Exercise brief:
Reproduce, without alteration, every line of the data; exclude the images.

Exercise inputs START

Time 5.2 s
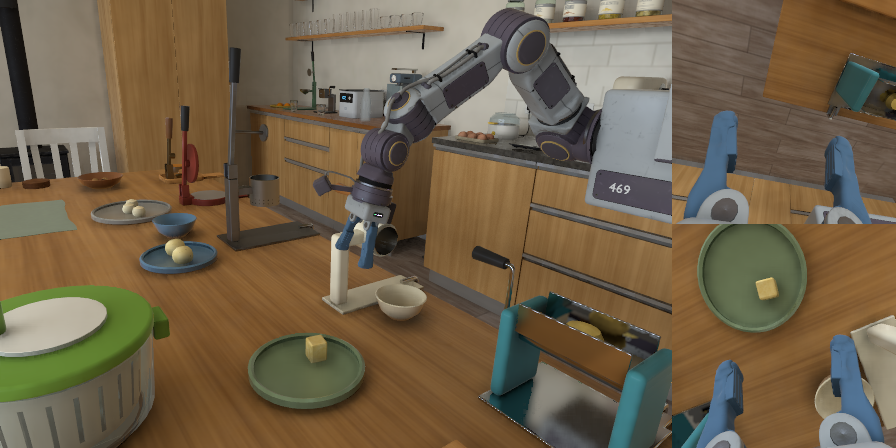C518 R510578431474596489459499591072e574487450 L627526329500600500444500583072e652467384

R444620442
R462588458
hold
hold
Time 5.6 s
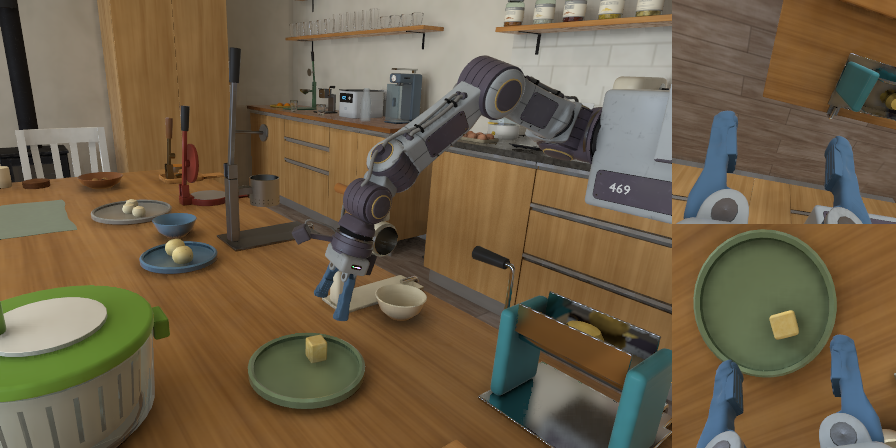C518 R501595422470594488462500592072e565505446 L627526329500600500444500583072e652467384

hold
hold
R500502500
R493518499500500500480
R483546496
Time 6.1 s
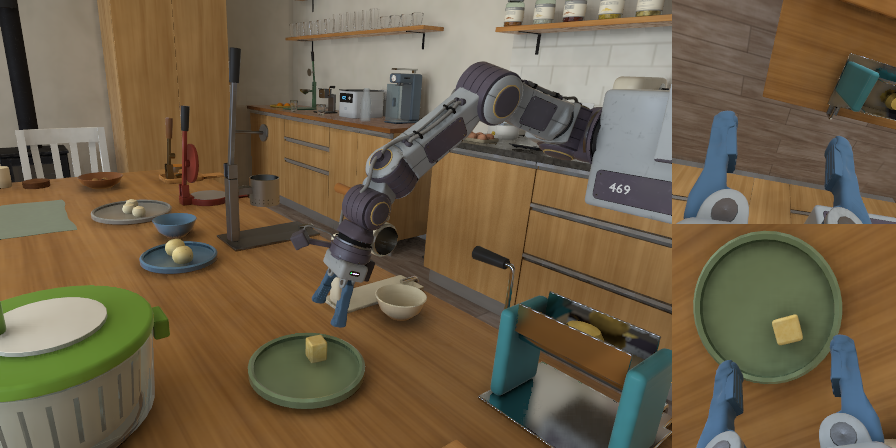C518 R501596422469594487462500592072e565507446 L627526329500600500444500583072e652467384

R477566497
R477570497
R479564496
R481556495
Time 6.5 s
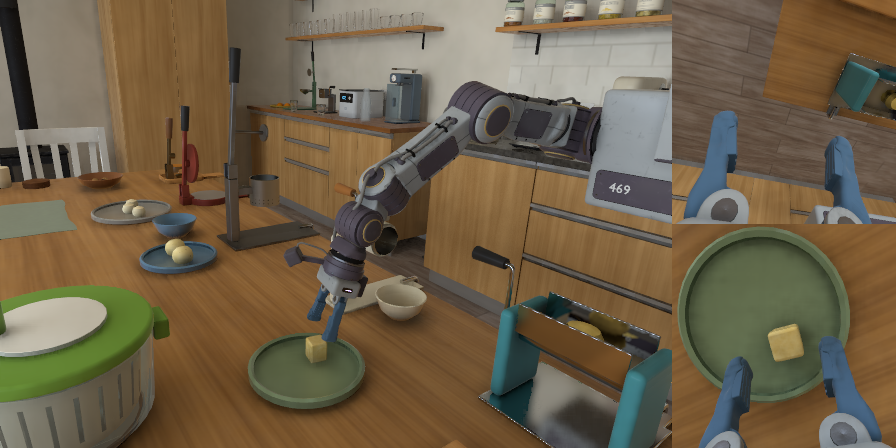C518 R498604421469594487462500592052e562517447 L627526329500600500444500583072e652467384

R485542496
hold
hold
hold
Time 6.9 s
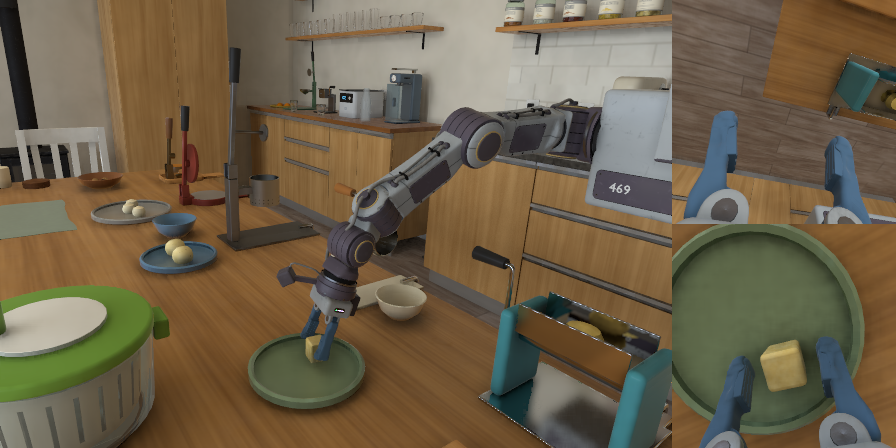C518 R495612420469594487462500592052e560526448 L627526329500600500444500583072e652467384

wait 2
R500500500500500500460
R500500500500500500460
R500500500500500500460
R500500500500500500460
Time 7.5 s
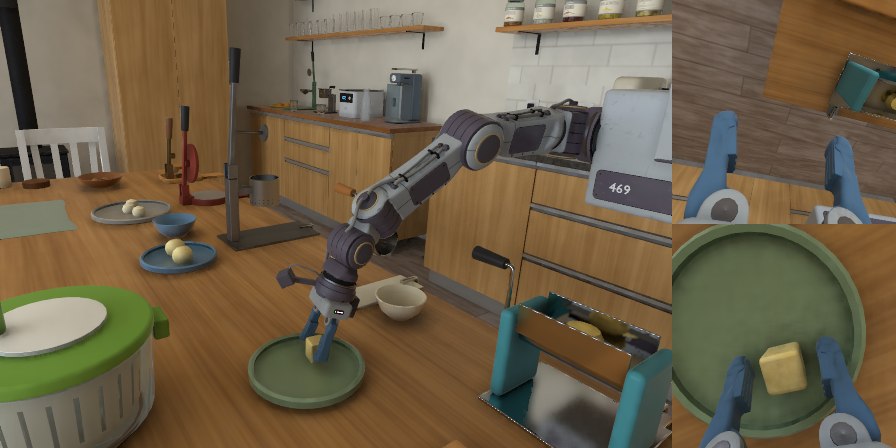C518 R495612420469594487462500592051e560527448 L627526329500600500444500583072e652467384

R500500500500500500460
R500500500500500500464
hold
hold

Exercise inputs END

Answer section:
Time 5.2 s
C518 R510578431474596489459499591072e574487450 L627526329500600500444500583072e652467384

R444620442
R462588458
hold
hold
Time 5.6 s
C518 R501595422470594488462500592072e565505446 L627526329500600500444500583072e652467384

hold
hold
R500502500
R493518499500500500480
R483546496
Time 6.1 s
C518 R501596422469594487462500592072e565507446 L627526329500600500444500583072e652467384

R477566497
R477570497
R479564496
R481556495
Time 6.5 s
C518 R498604421469594487462500592052e562517447 L627526329500600500444500583072e652467384

R485542496
hold
hold
hold
Time 6.9 s
C518 R495612420469594487462500592052e560526448 L627526329500600500444500583072e652467384

wait 2
R500500500500500500460
R500500500500500500460
R500500500500500500460
R500500500500500500460
Time 7.5 s
C518 R495612420469594487462500592051e560527448 L627526329500600500444500583072e652467384

R500500500500500500460
R500500500500500500464
hold
hold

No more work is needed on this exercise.